Masticbarbus

Scientific classification
- Kingdom: Animalia
- Phylum: Chordata
- Class: Actinopterygii
- Order: Cypriniformes
- Family: Cyprinidae
- Subfamily: Acrossocheilinae
- Genus: Masticbarbus Tang, 1942
- Type species: Masticbarbus pentafasciatus Tang, 1942
- Species: See text.

= Masticbarbus =

Genus of fishes

Masticbarbus is a genus of ray-finned fish in the family Cyprinidae (carps, minnows and allies), native to Vietnam and southern China.

== Species ==
Masticbarbus was previously a synonym of Acrossocheilus, but has recently been resurrected, and it currently contains the following four species:

- Masticbarbus clivosius (Lin, 1935)
- Masticbarbus iridescens (Nichols & Pope, 1927)
- Masticbarbus longipinnis (Wu, 1939)
- Masticbarbus microstoma (Pellegrin & Chevey, 1936)

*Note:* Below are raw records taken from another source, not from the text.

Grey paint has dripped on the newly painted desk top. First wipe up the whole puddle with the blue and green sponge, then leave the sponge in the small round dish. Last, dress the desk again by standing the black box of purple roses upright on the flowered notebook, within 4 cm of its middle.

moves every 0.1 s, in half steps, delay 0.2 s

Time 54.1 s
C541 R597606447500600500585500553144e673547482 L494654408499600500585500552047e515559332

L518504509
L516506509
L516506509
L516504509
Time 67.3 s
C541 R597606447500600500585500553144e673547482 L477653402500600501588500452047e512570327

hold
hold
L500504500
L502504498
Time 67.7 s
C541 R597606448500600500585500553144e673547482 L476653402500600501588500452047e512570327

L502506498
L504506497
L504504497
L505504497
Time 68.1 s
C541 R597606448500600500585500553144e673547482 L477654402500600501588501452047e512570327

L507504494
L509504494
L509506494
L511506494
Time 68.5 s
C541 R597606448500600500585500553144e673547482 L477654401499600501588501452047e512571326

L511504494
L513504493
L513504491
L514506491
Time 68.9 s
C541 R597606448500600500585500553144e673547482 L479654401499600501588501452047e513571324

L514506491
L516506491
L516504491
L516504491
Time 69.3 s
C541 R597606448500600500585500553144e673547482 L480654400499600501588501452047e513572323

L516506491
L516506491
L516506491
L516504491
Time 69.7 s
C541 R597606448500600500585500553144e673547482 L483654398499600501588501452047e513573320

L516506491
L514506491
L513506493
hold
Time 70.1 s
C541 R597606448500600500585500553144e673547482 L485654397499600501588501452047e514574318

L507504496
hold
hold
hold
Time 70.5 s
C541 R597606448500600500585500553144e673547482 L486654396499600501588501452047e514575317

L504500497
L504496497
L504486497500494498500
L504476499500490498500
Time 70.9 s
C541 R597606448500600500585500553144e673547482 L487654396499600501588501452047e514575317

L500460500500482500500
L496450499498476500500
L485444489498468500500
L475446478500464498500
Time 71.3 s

The type species of Masticbarbus was called Masticbarbus pentafasciatus upon its description; this binomial is now under the synonymy of M. longipinnis (Wu, 1939).

== Habitat ==
All but one species in this genus live exclusively in freshwater habitats; the exception is M. iridescens, which can live in both freshwater and brackish environments.